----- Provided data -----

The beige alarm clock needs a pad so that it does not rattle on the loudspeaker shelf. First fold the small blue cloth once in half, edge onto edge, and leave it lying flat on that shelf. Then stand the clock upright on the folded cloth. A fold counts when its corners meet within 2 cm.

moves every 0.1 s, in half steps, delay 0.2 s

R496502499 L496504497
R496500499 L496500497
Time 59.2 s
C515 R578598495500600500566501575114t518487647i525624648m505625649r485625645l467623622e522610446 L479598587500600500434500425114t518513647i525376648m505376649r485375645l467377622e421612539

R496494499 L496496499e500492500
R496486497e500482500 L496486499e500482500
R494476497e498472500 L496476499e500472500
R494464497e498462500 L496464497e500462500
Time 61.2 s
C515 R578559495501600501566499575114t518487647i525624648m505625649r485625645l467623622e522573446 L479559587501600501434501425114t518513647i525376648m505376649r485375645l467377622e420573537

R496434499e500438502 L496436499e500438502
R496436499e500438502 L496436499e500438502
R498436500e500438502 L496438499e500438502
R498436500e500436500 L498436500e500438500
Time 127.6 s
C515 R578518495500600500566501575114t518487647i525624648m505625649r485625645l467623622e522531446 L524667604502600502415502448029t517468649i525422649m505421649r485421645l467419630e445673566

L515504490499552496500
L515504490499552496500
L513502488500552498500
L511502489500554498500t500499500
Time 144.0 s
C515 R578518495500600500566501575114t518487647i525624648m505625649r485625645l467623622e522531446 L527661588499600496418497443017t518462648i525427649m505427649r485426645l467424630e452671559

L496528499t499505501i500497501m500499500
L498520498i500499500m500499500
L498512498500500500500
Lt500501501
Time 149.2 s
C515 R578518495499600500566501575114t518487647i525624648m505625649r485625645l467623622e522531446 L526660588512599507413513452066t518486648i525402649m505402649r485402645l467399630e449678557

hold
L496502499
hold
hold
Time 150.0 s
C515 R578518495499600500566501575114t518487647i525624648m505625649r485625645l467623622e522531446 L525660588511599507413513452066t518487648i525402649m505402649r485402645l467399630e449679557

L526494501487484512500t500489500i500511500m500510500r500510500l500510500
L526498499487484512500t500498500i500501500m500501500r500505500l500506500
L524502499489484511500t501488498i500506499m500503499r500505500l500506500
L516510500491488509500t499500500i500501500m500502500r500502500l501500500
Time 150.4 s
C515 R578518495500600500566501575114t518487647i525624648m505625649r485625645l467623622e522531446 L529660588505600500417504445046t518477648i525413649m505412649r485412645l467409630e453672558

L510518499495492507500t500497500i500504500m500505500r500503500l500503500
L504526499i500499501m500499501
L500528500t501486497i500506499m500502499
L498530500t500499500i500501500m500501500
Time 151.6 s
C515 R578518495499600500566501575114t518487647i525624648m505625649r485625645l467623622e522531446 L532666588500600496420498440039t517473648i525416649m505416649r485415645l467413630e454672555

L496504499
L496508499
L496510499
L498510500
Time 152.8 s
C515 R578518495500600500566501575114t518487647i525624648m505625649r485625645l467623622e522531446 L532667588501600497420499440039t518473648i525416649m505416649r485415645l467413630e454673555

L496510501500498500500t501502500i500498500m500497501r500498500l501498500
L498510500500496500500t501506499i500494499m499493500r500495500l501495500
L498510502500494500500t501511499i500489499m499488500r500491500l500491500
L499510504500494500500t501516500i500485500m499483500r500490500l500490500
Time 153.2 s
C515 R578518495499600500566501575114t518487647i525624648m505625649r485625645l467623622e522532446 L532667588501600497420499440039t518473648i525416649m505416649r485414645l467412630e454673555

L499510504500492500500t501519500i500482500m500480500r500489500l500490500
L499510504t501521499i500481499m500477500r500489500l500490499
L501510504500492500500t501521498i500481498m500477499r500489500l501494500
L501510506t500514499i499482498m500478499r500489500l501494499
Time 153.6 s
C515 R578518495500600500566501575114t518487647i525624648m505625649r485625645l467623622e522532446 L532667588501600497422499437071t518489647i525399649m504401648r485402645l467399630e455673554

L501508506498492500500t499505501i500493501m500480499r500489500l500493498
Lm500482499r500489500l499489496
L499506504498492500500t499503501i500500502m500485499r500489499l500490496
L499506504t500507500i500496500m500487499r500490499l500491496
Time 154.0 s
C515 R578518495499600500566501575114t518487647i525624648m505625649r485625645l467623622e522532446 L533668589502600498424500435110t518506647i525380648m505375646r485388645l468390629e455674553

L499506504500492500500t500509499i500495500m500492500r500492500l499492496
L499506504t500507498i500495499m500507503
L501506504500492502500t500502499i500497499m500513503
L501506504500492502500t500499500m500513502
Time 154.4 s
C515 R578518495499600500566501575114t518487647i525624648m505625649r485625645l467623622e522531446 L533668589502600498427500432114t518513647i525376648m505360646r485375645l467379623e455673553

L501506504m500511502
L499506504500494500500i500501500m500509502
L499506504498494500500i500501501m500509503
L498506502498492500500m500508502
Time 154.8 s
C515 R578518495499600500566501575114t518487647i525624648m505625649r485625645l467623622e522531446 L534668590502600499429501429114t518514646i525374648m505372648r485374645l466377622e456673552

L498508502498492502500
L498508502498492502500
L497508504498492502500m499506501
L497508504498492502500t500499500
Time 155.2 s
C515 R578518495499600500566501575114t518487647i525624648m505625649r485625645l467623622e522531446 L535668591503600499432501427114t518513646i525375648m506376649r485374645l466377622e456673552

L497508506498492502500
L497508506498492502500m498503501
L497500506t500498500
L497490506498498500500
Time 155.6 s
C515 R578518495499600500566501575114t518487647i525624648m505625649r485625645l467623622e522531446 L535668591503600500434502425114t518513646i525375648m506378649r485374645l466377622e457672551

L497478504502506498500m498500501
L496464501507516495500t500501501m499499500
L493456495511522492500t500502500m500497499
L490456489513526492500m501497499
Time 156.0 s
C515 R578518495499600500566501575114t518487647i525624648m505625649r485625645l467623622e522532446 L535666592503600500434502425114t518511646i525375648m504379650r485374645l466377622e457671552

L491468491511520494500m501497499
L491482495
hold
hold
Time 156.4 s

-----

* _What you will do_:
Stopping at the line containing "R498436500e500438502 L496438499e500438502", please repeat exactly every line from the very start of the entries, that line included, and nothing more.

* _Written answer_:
The beige alarm clock needs a pad so that it does not rattle on the loudspeaker shelf. First fold the small blue cloth once in half, edge onto edge, and leave it lying flat on that shelf. Then stand the clock upright on the folded cloth. A fold counts when its corners meet within 2 cm.

moves every 0.1 s, in half steps, delay 0.2 s

R496502499 L496504497
R496500499 L496500497
Time 59.2 s
C515 R578598495500600500566501575114t518487647i525624648m505625649r485625645l467623622e522610446 L479598587500600500434500425114t518513647i525376648m505376649r485375645l467377622e421612539

R496494499 L496496499e500492500
R496486497e500482500 L496486499e500482500
R494476497e498472500 L496476499e500472500
R494464497e498462500 L496464497e500462500
Time 61.2 s
C515 R578559495501600501566499575114t518487647i525624648m505625649r485625645l467623622e522573446 L479559587501600501434501425114t518513647i525376648m505376649r485375645l467377622e420573537

R496434499e500438502 L496436499e500438502
R496436499e500438502 L496436499e500438502
R498436500e500438502 L496438499e500438502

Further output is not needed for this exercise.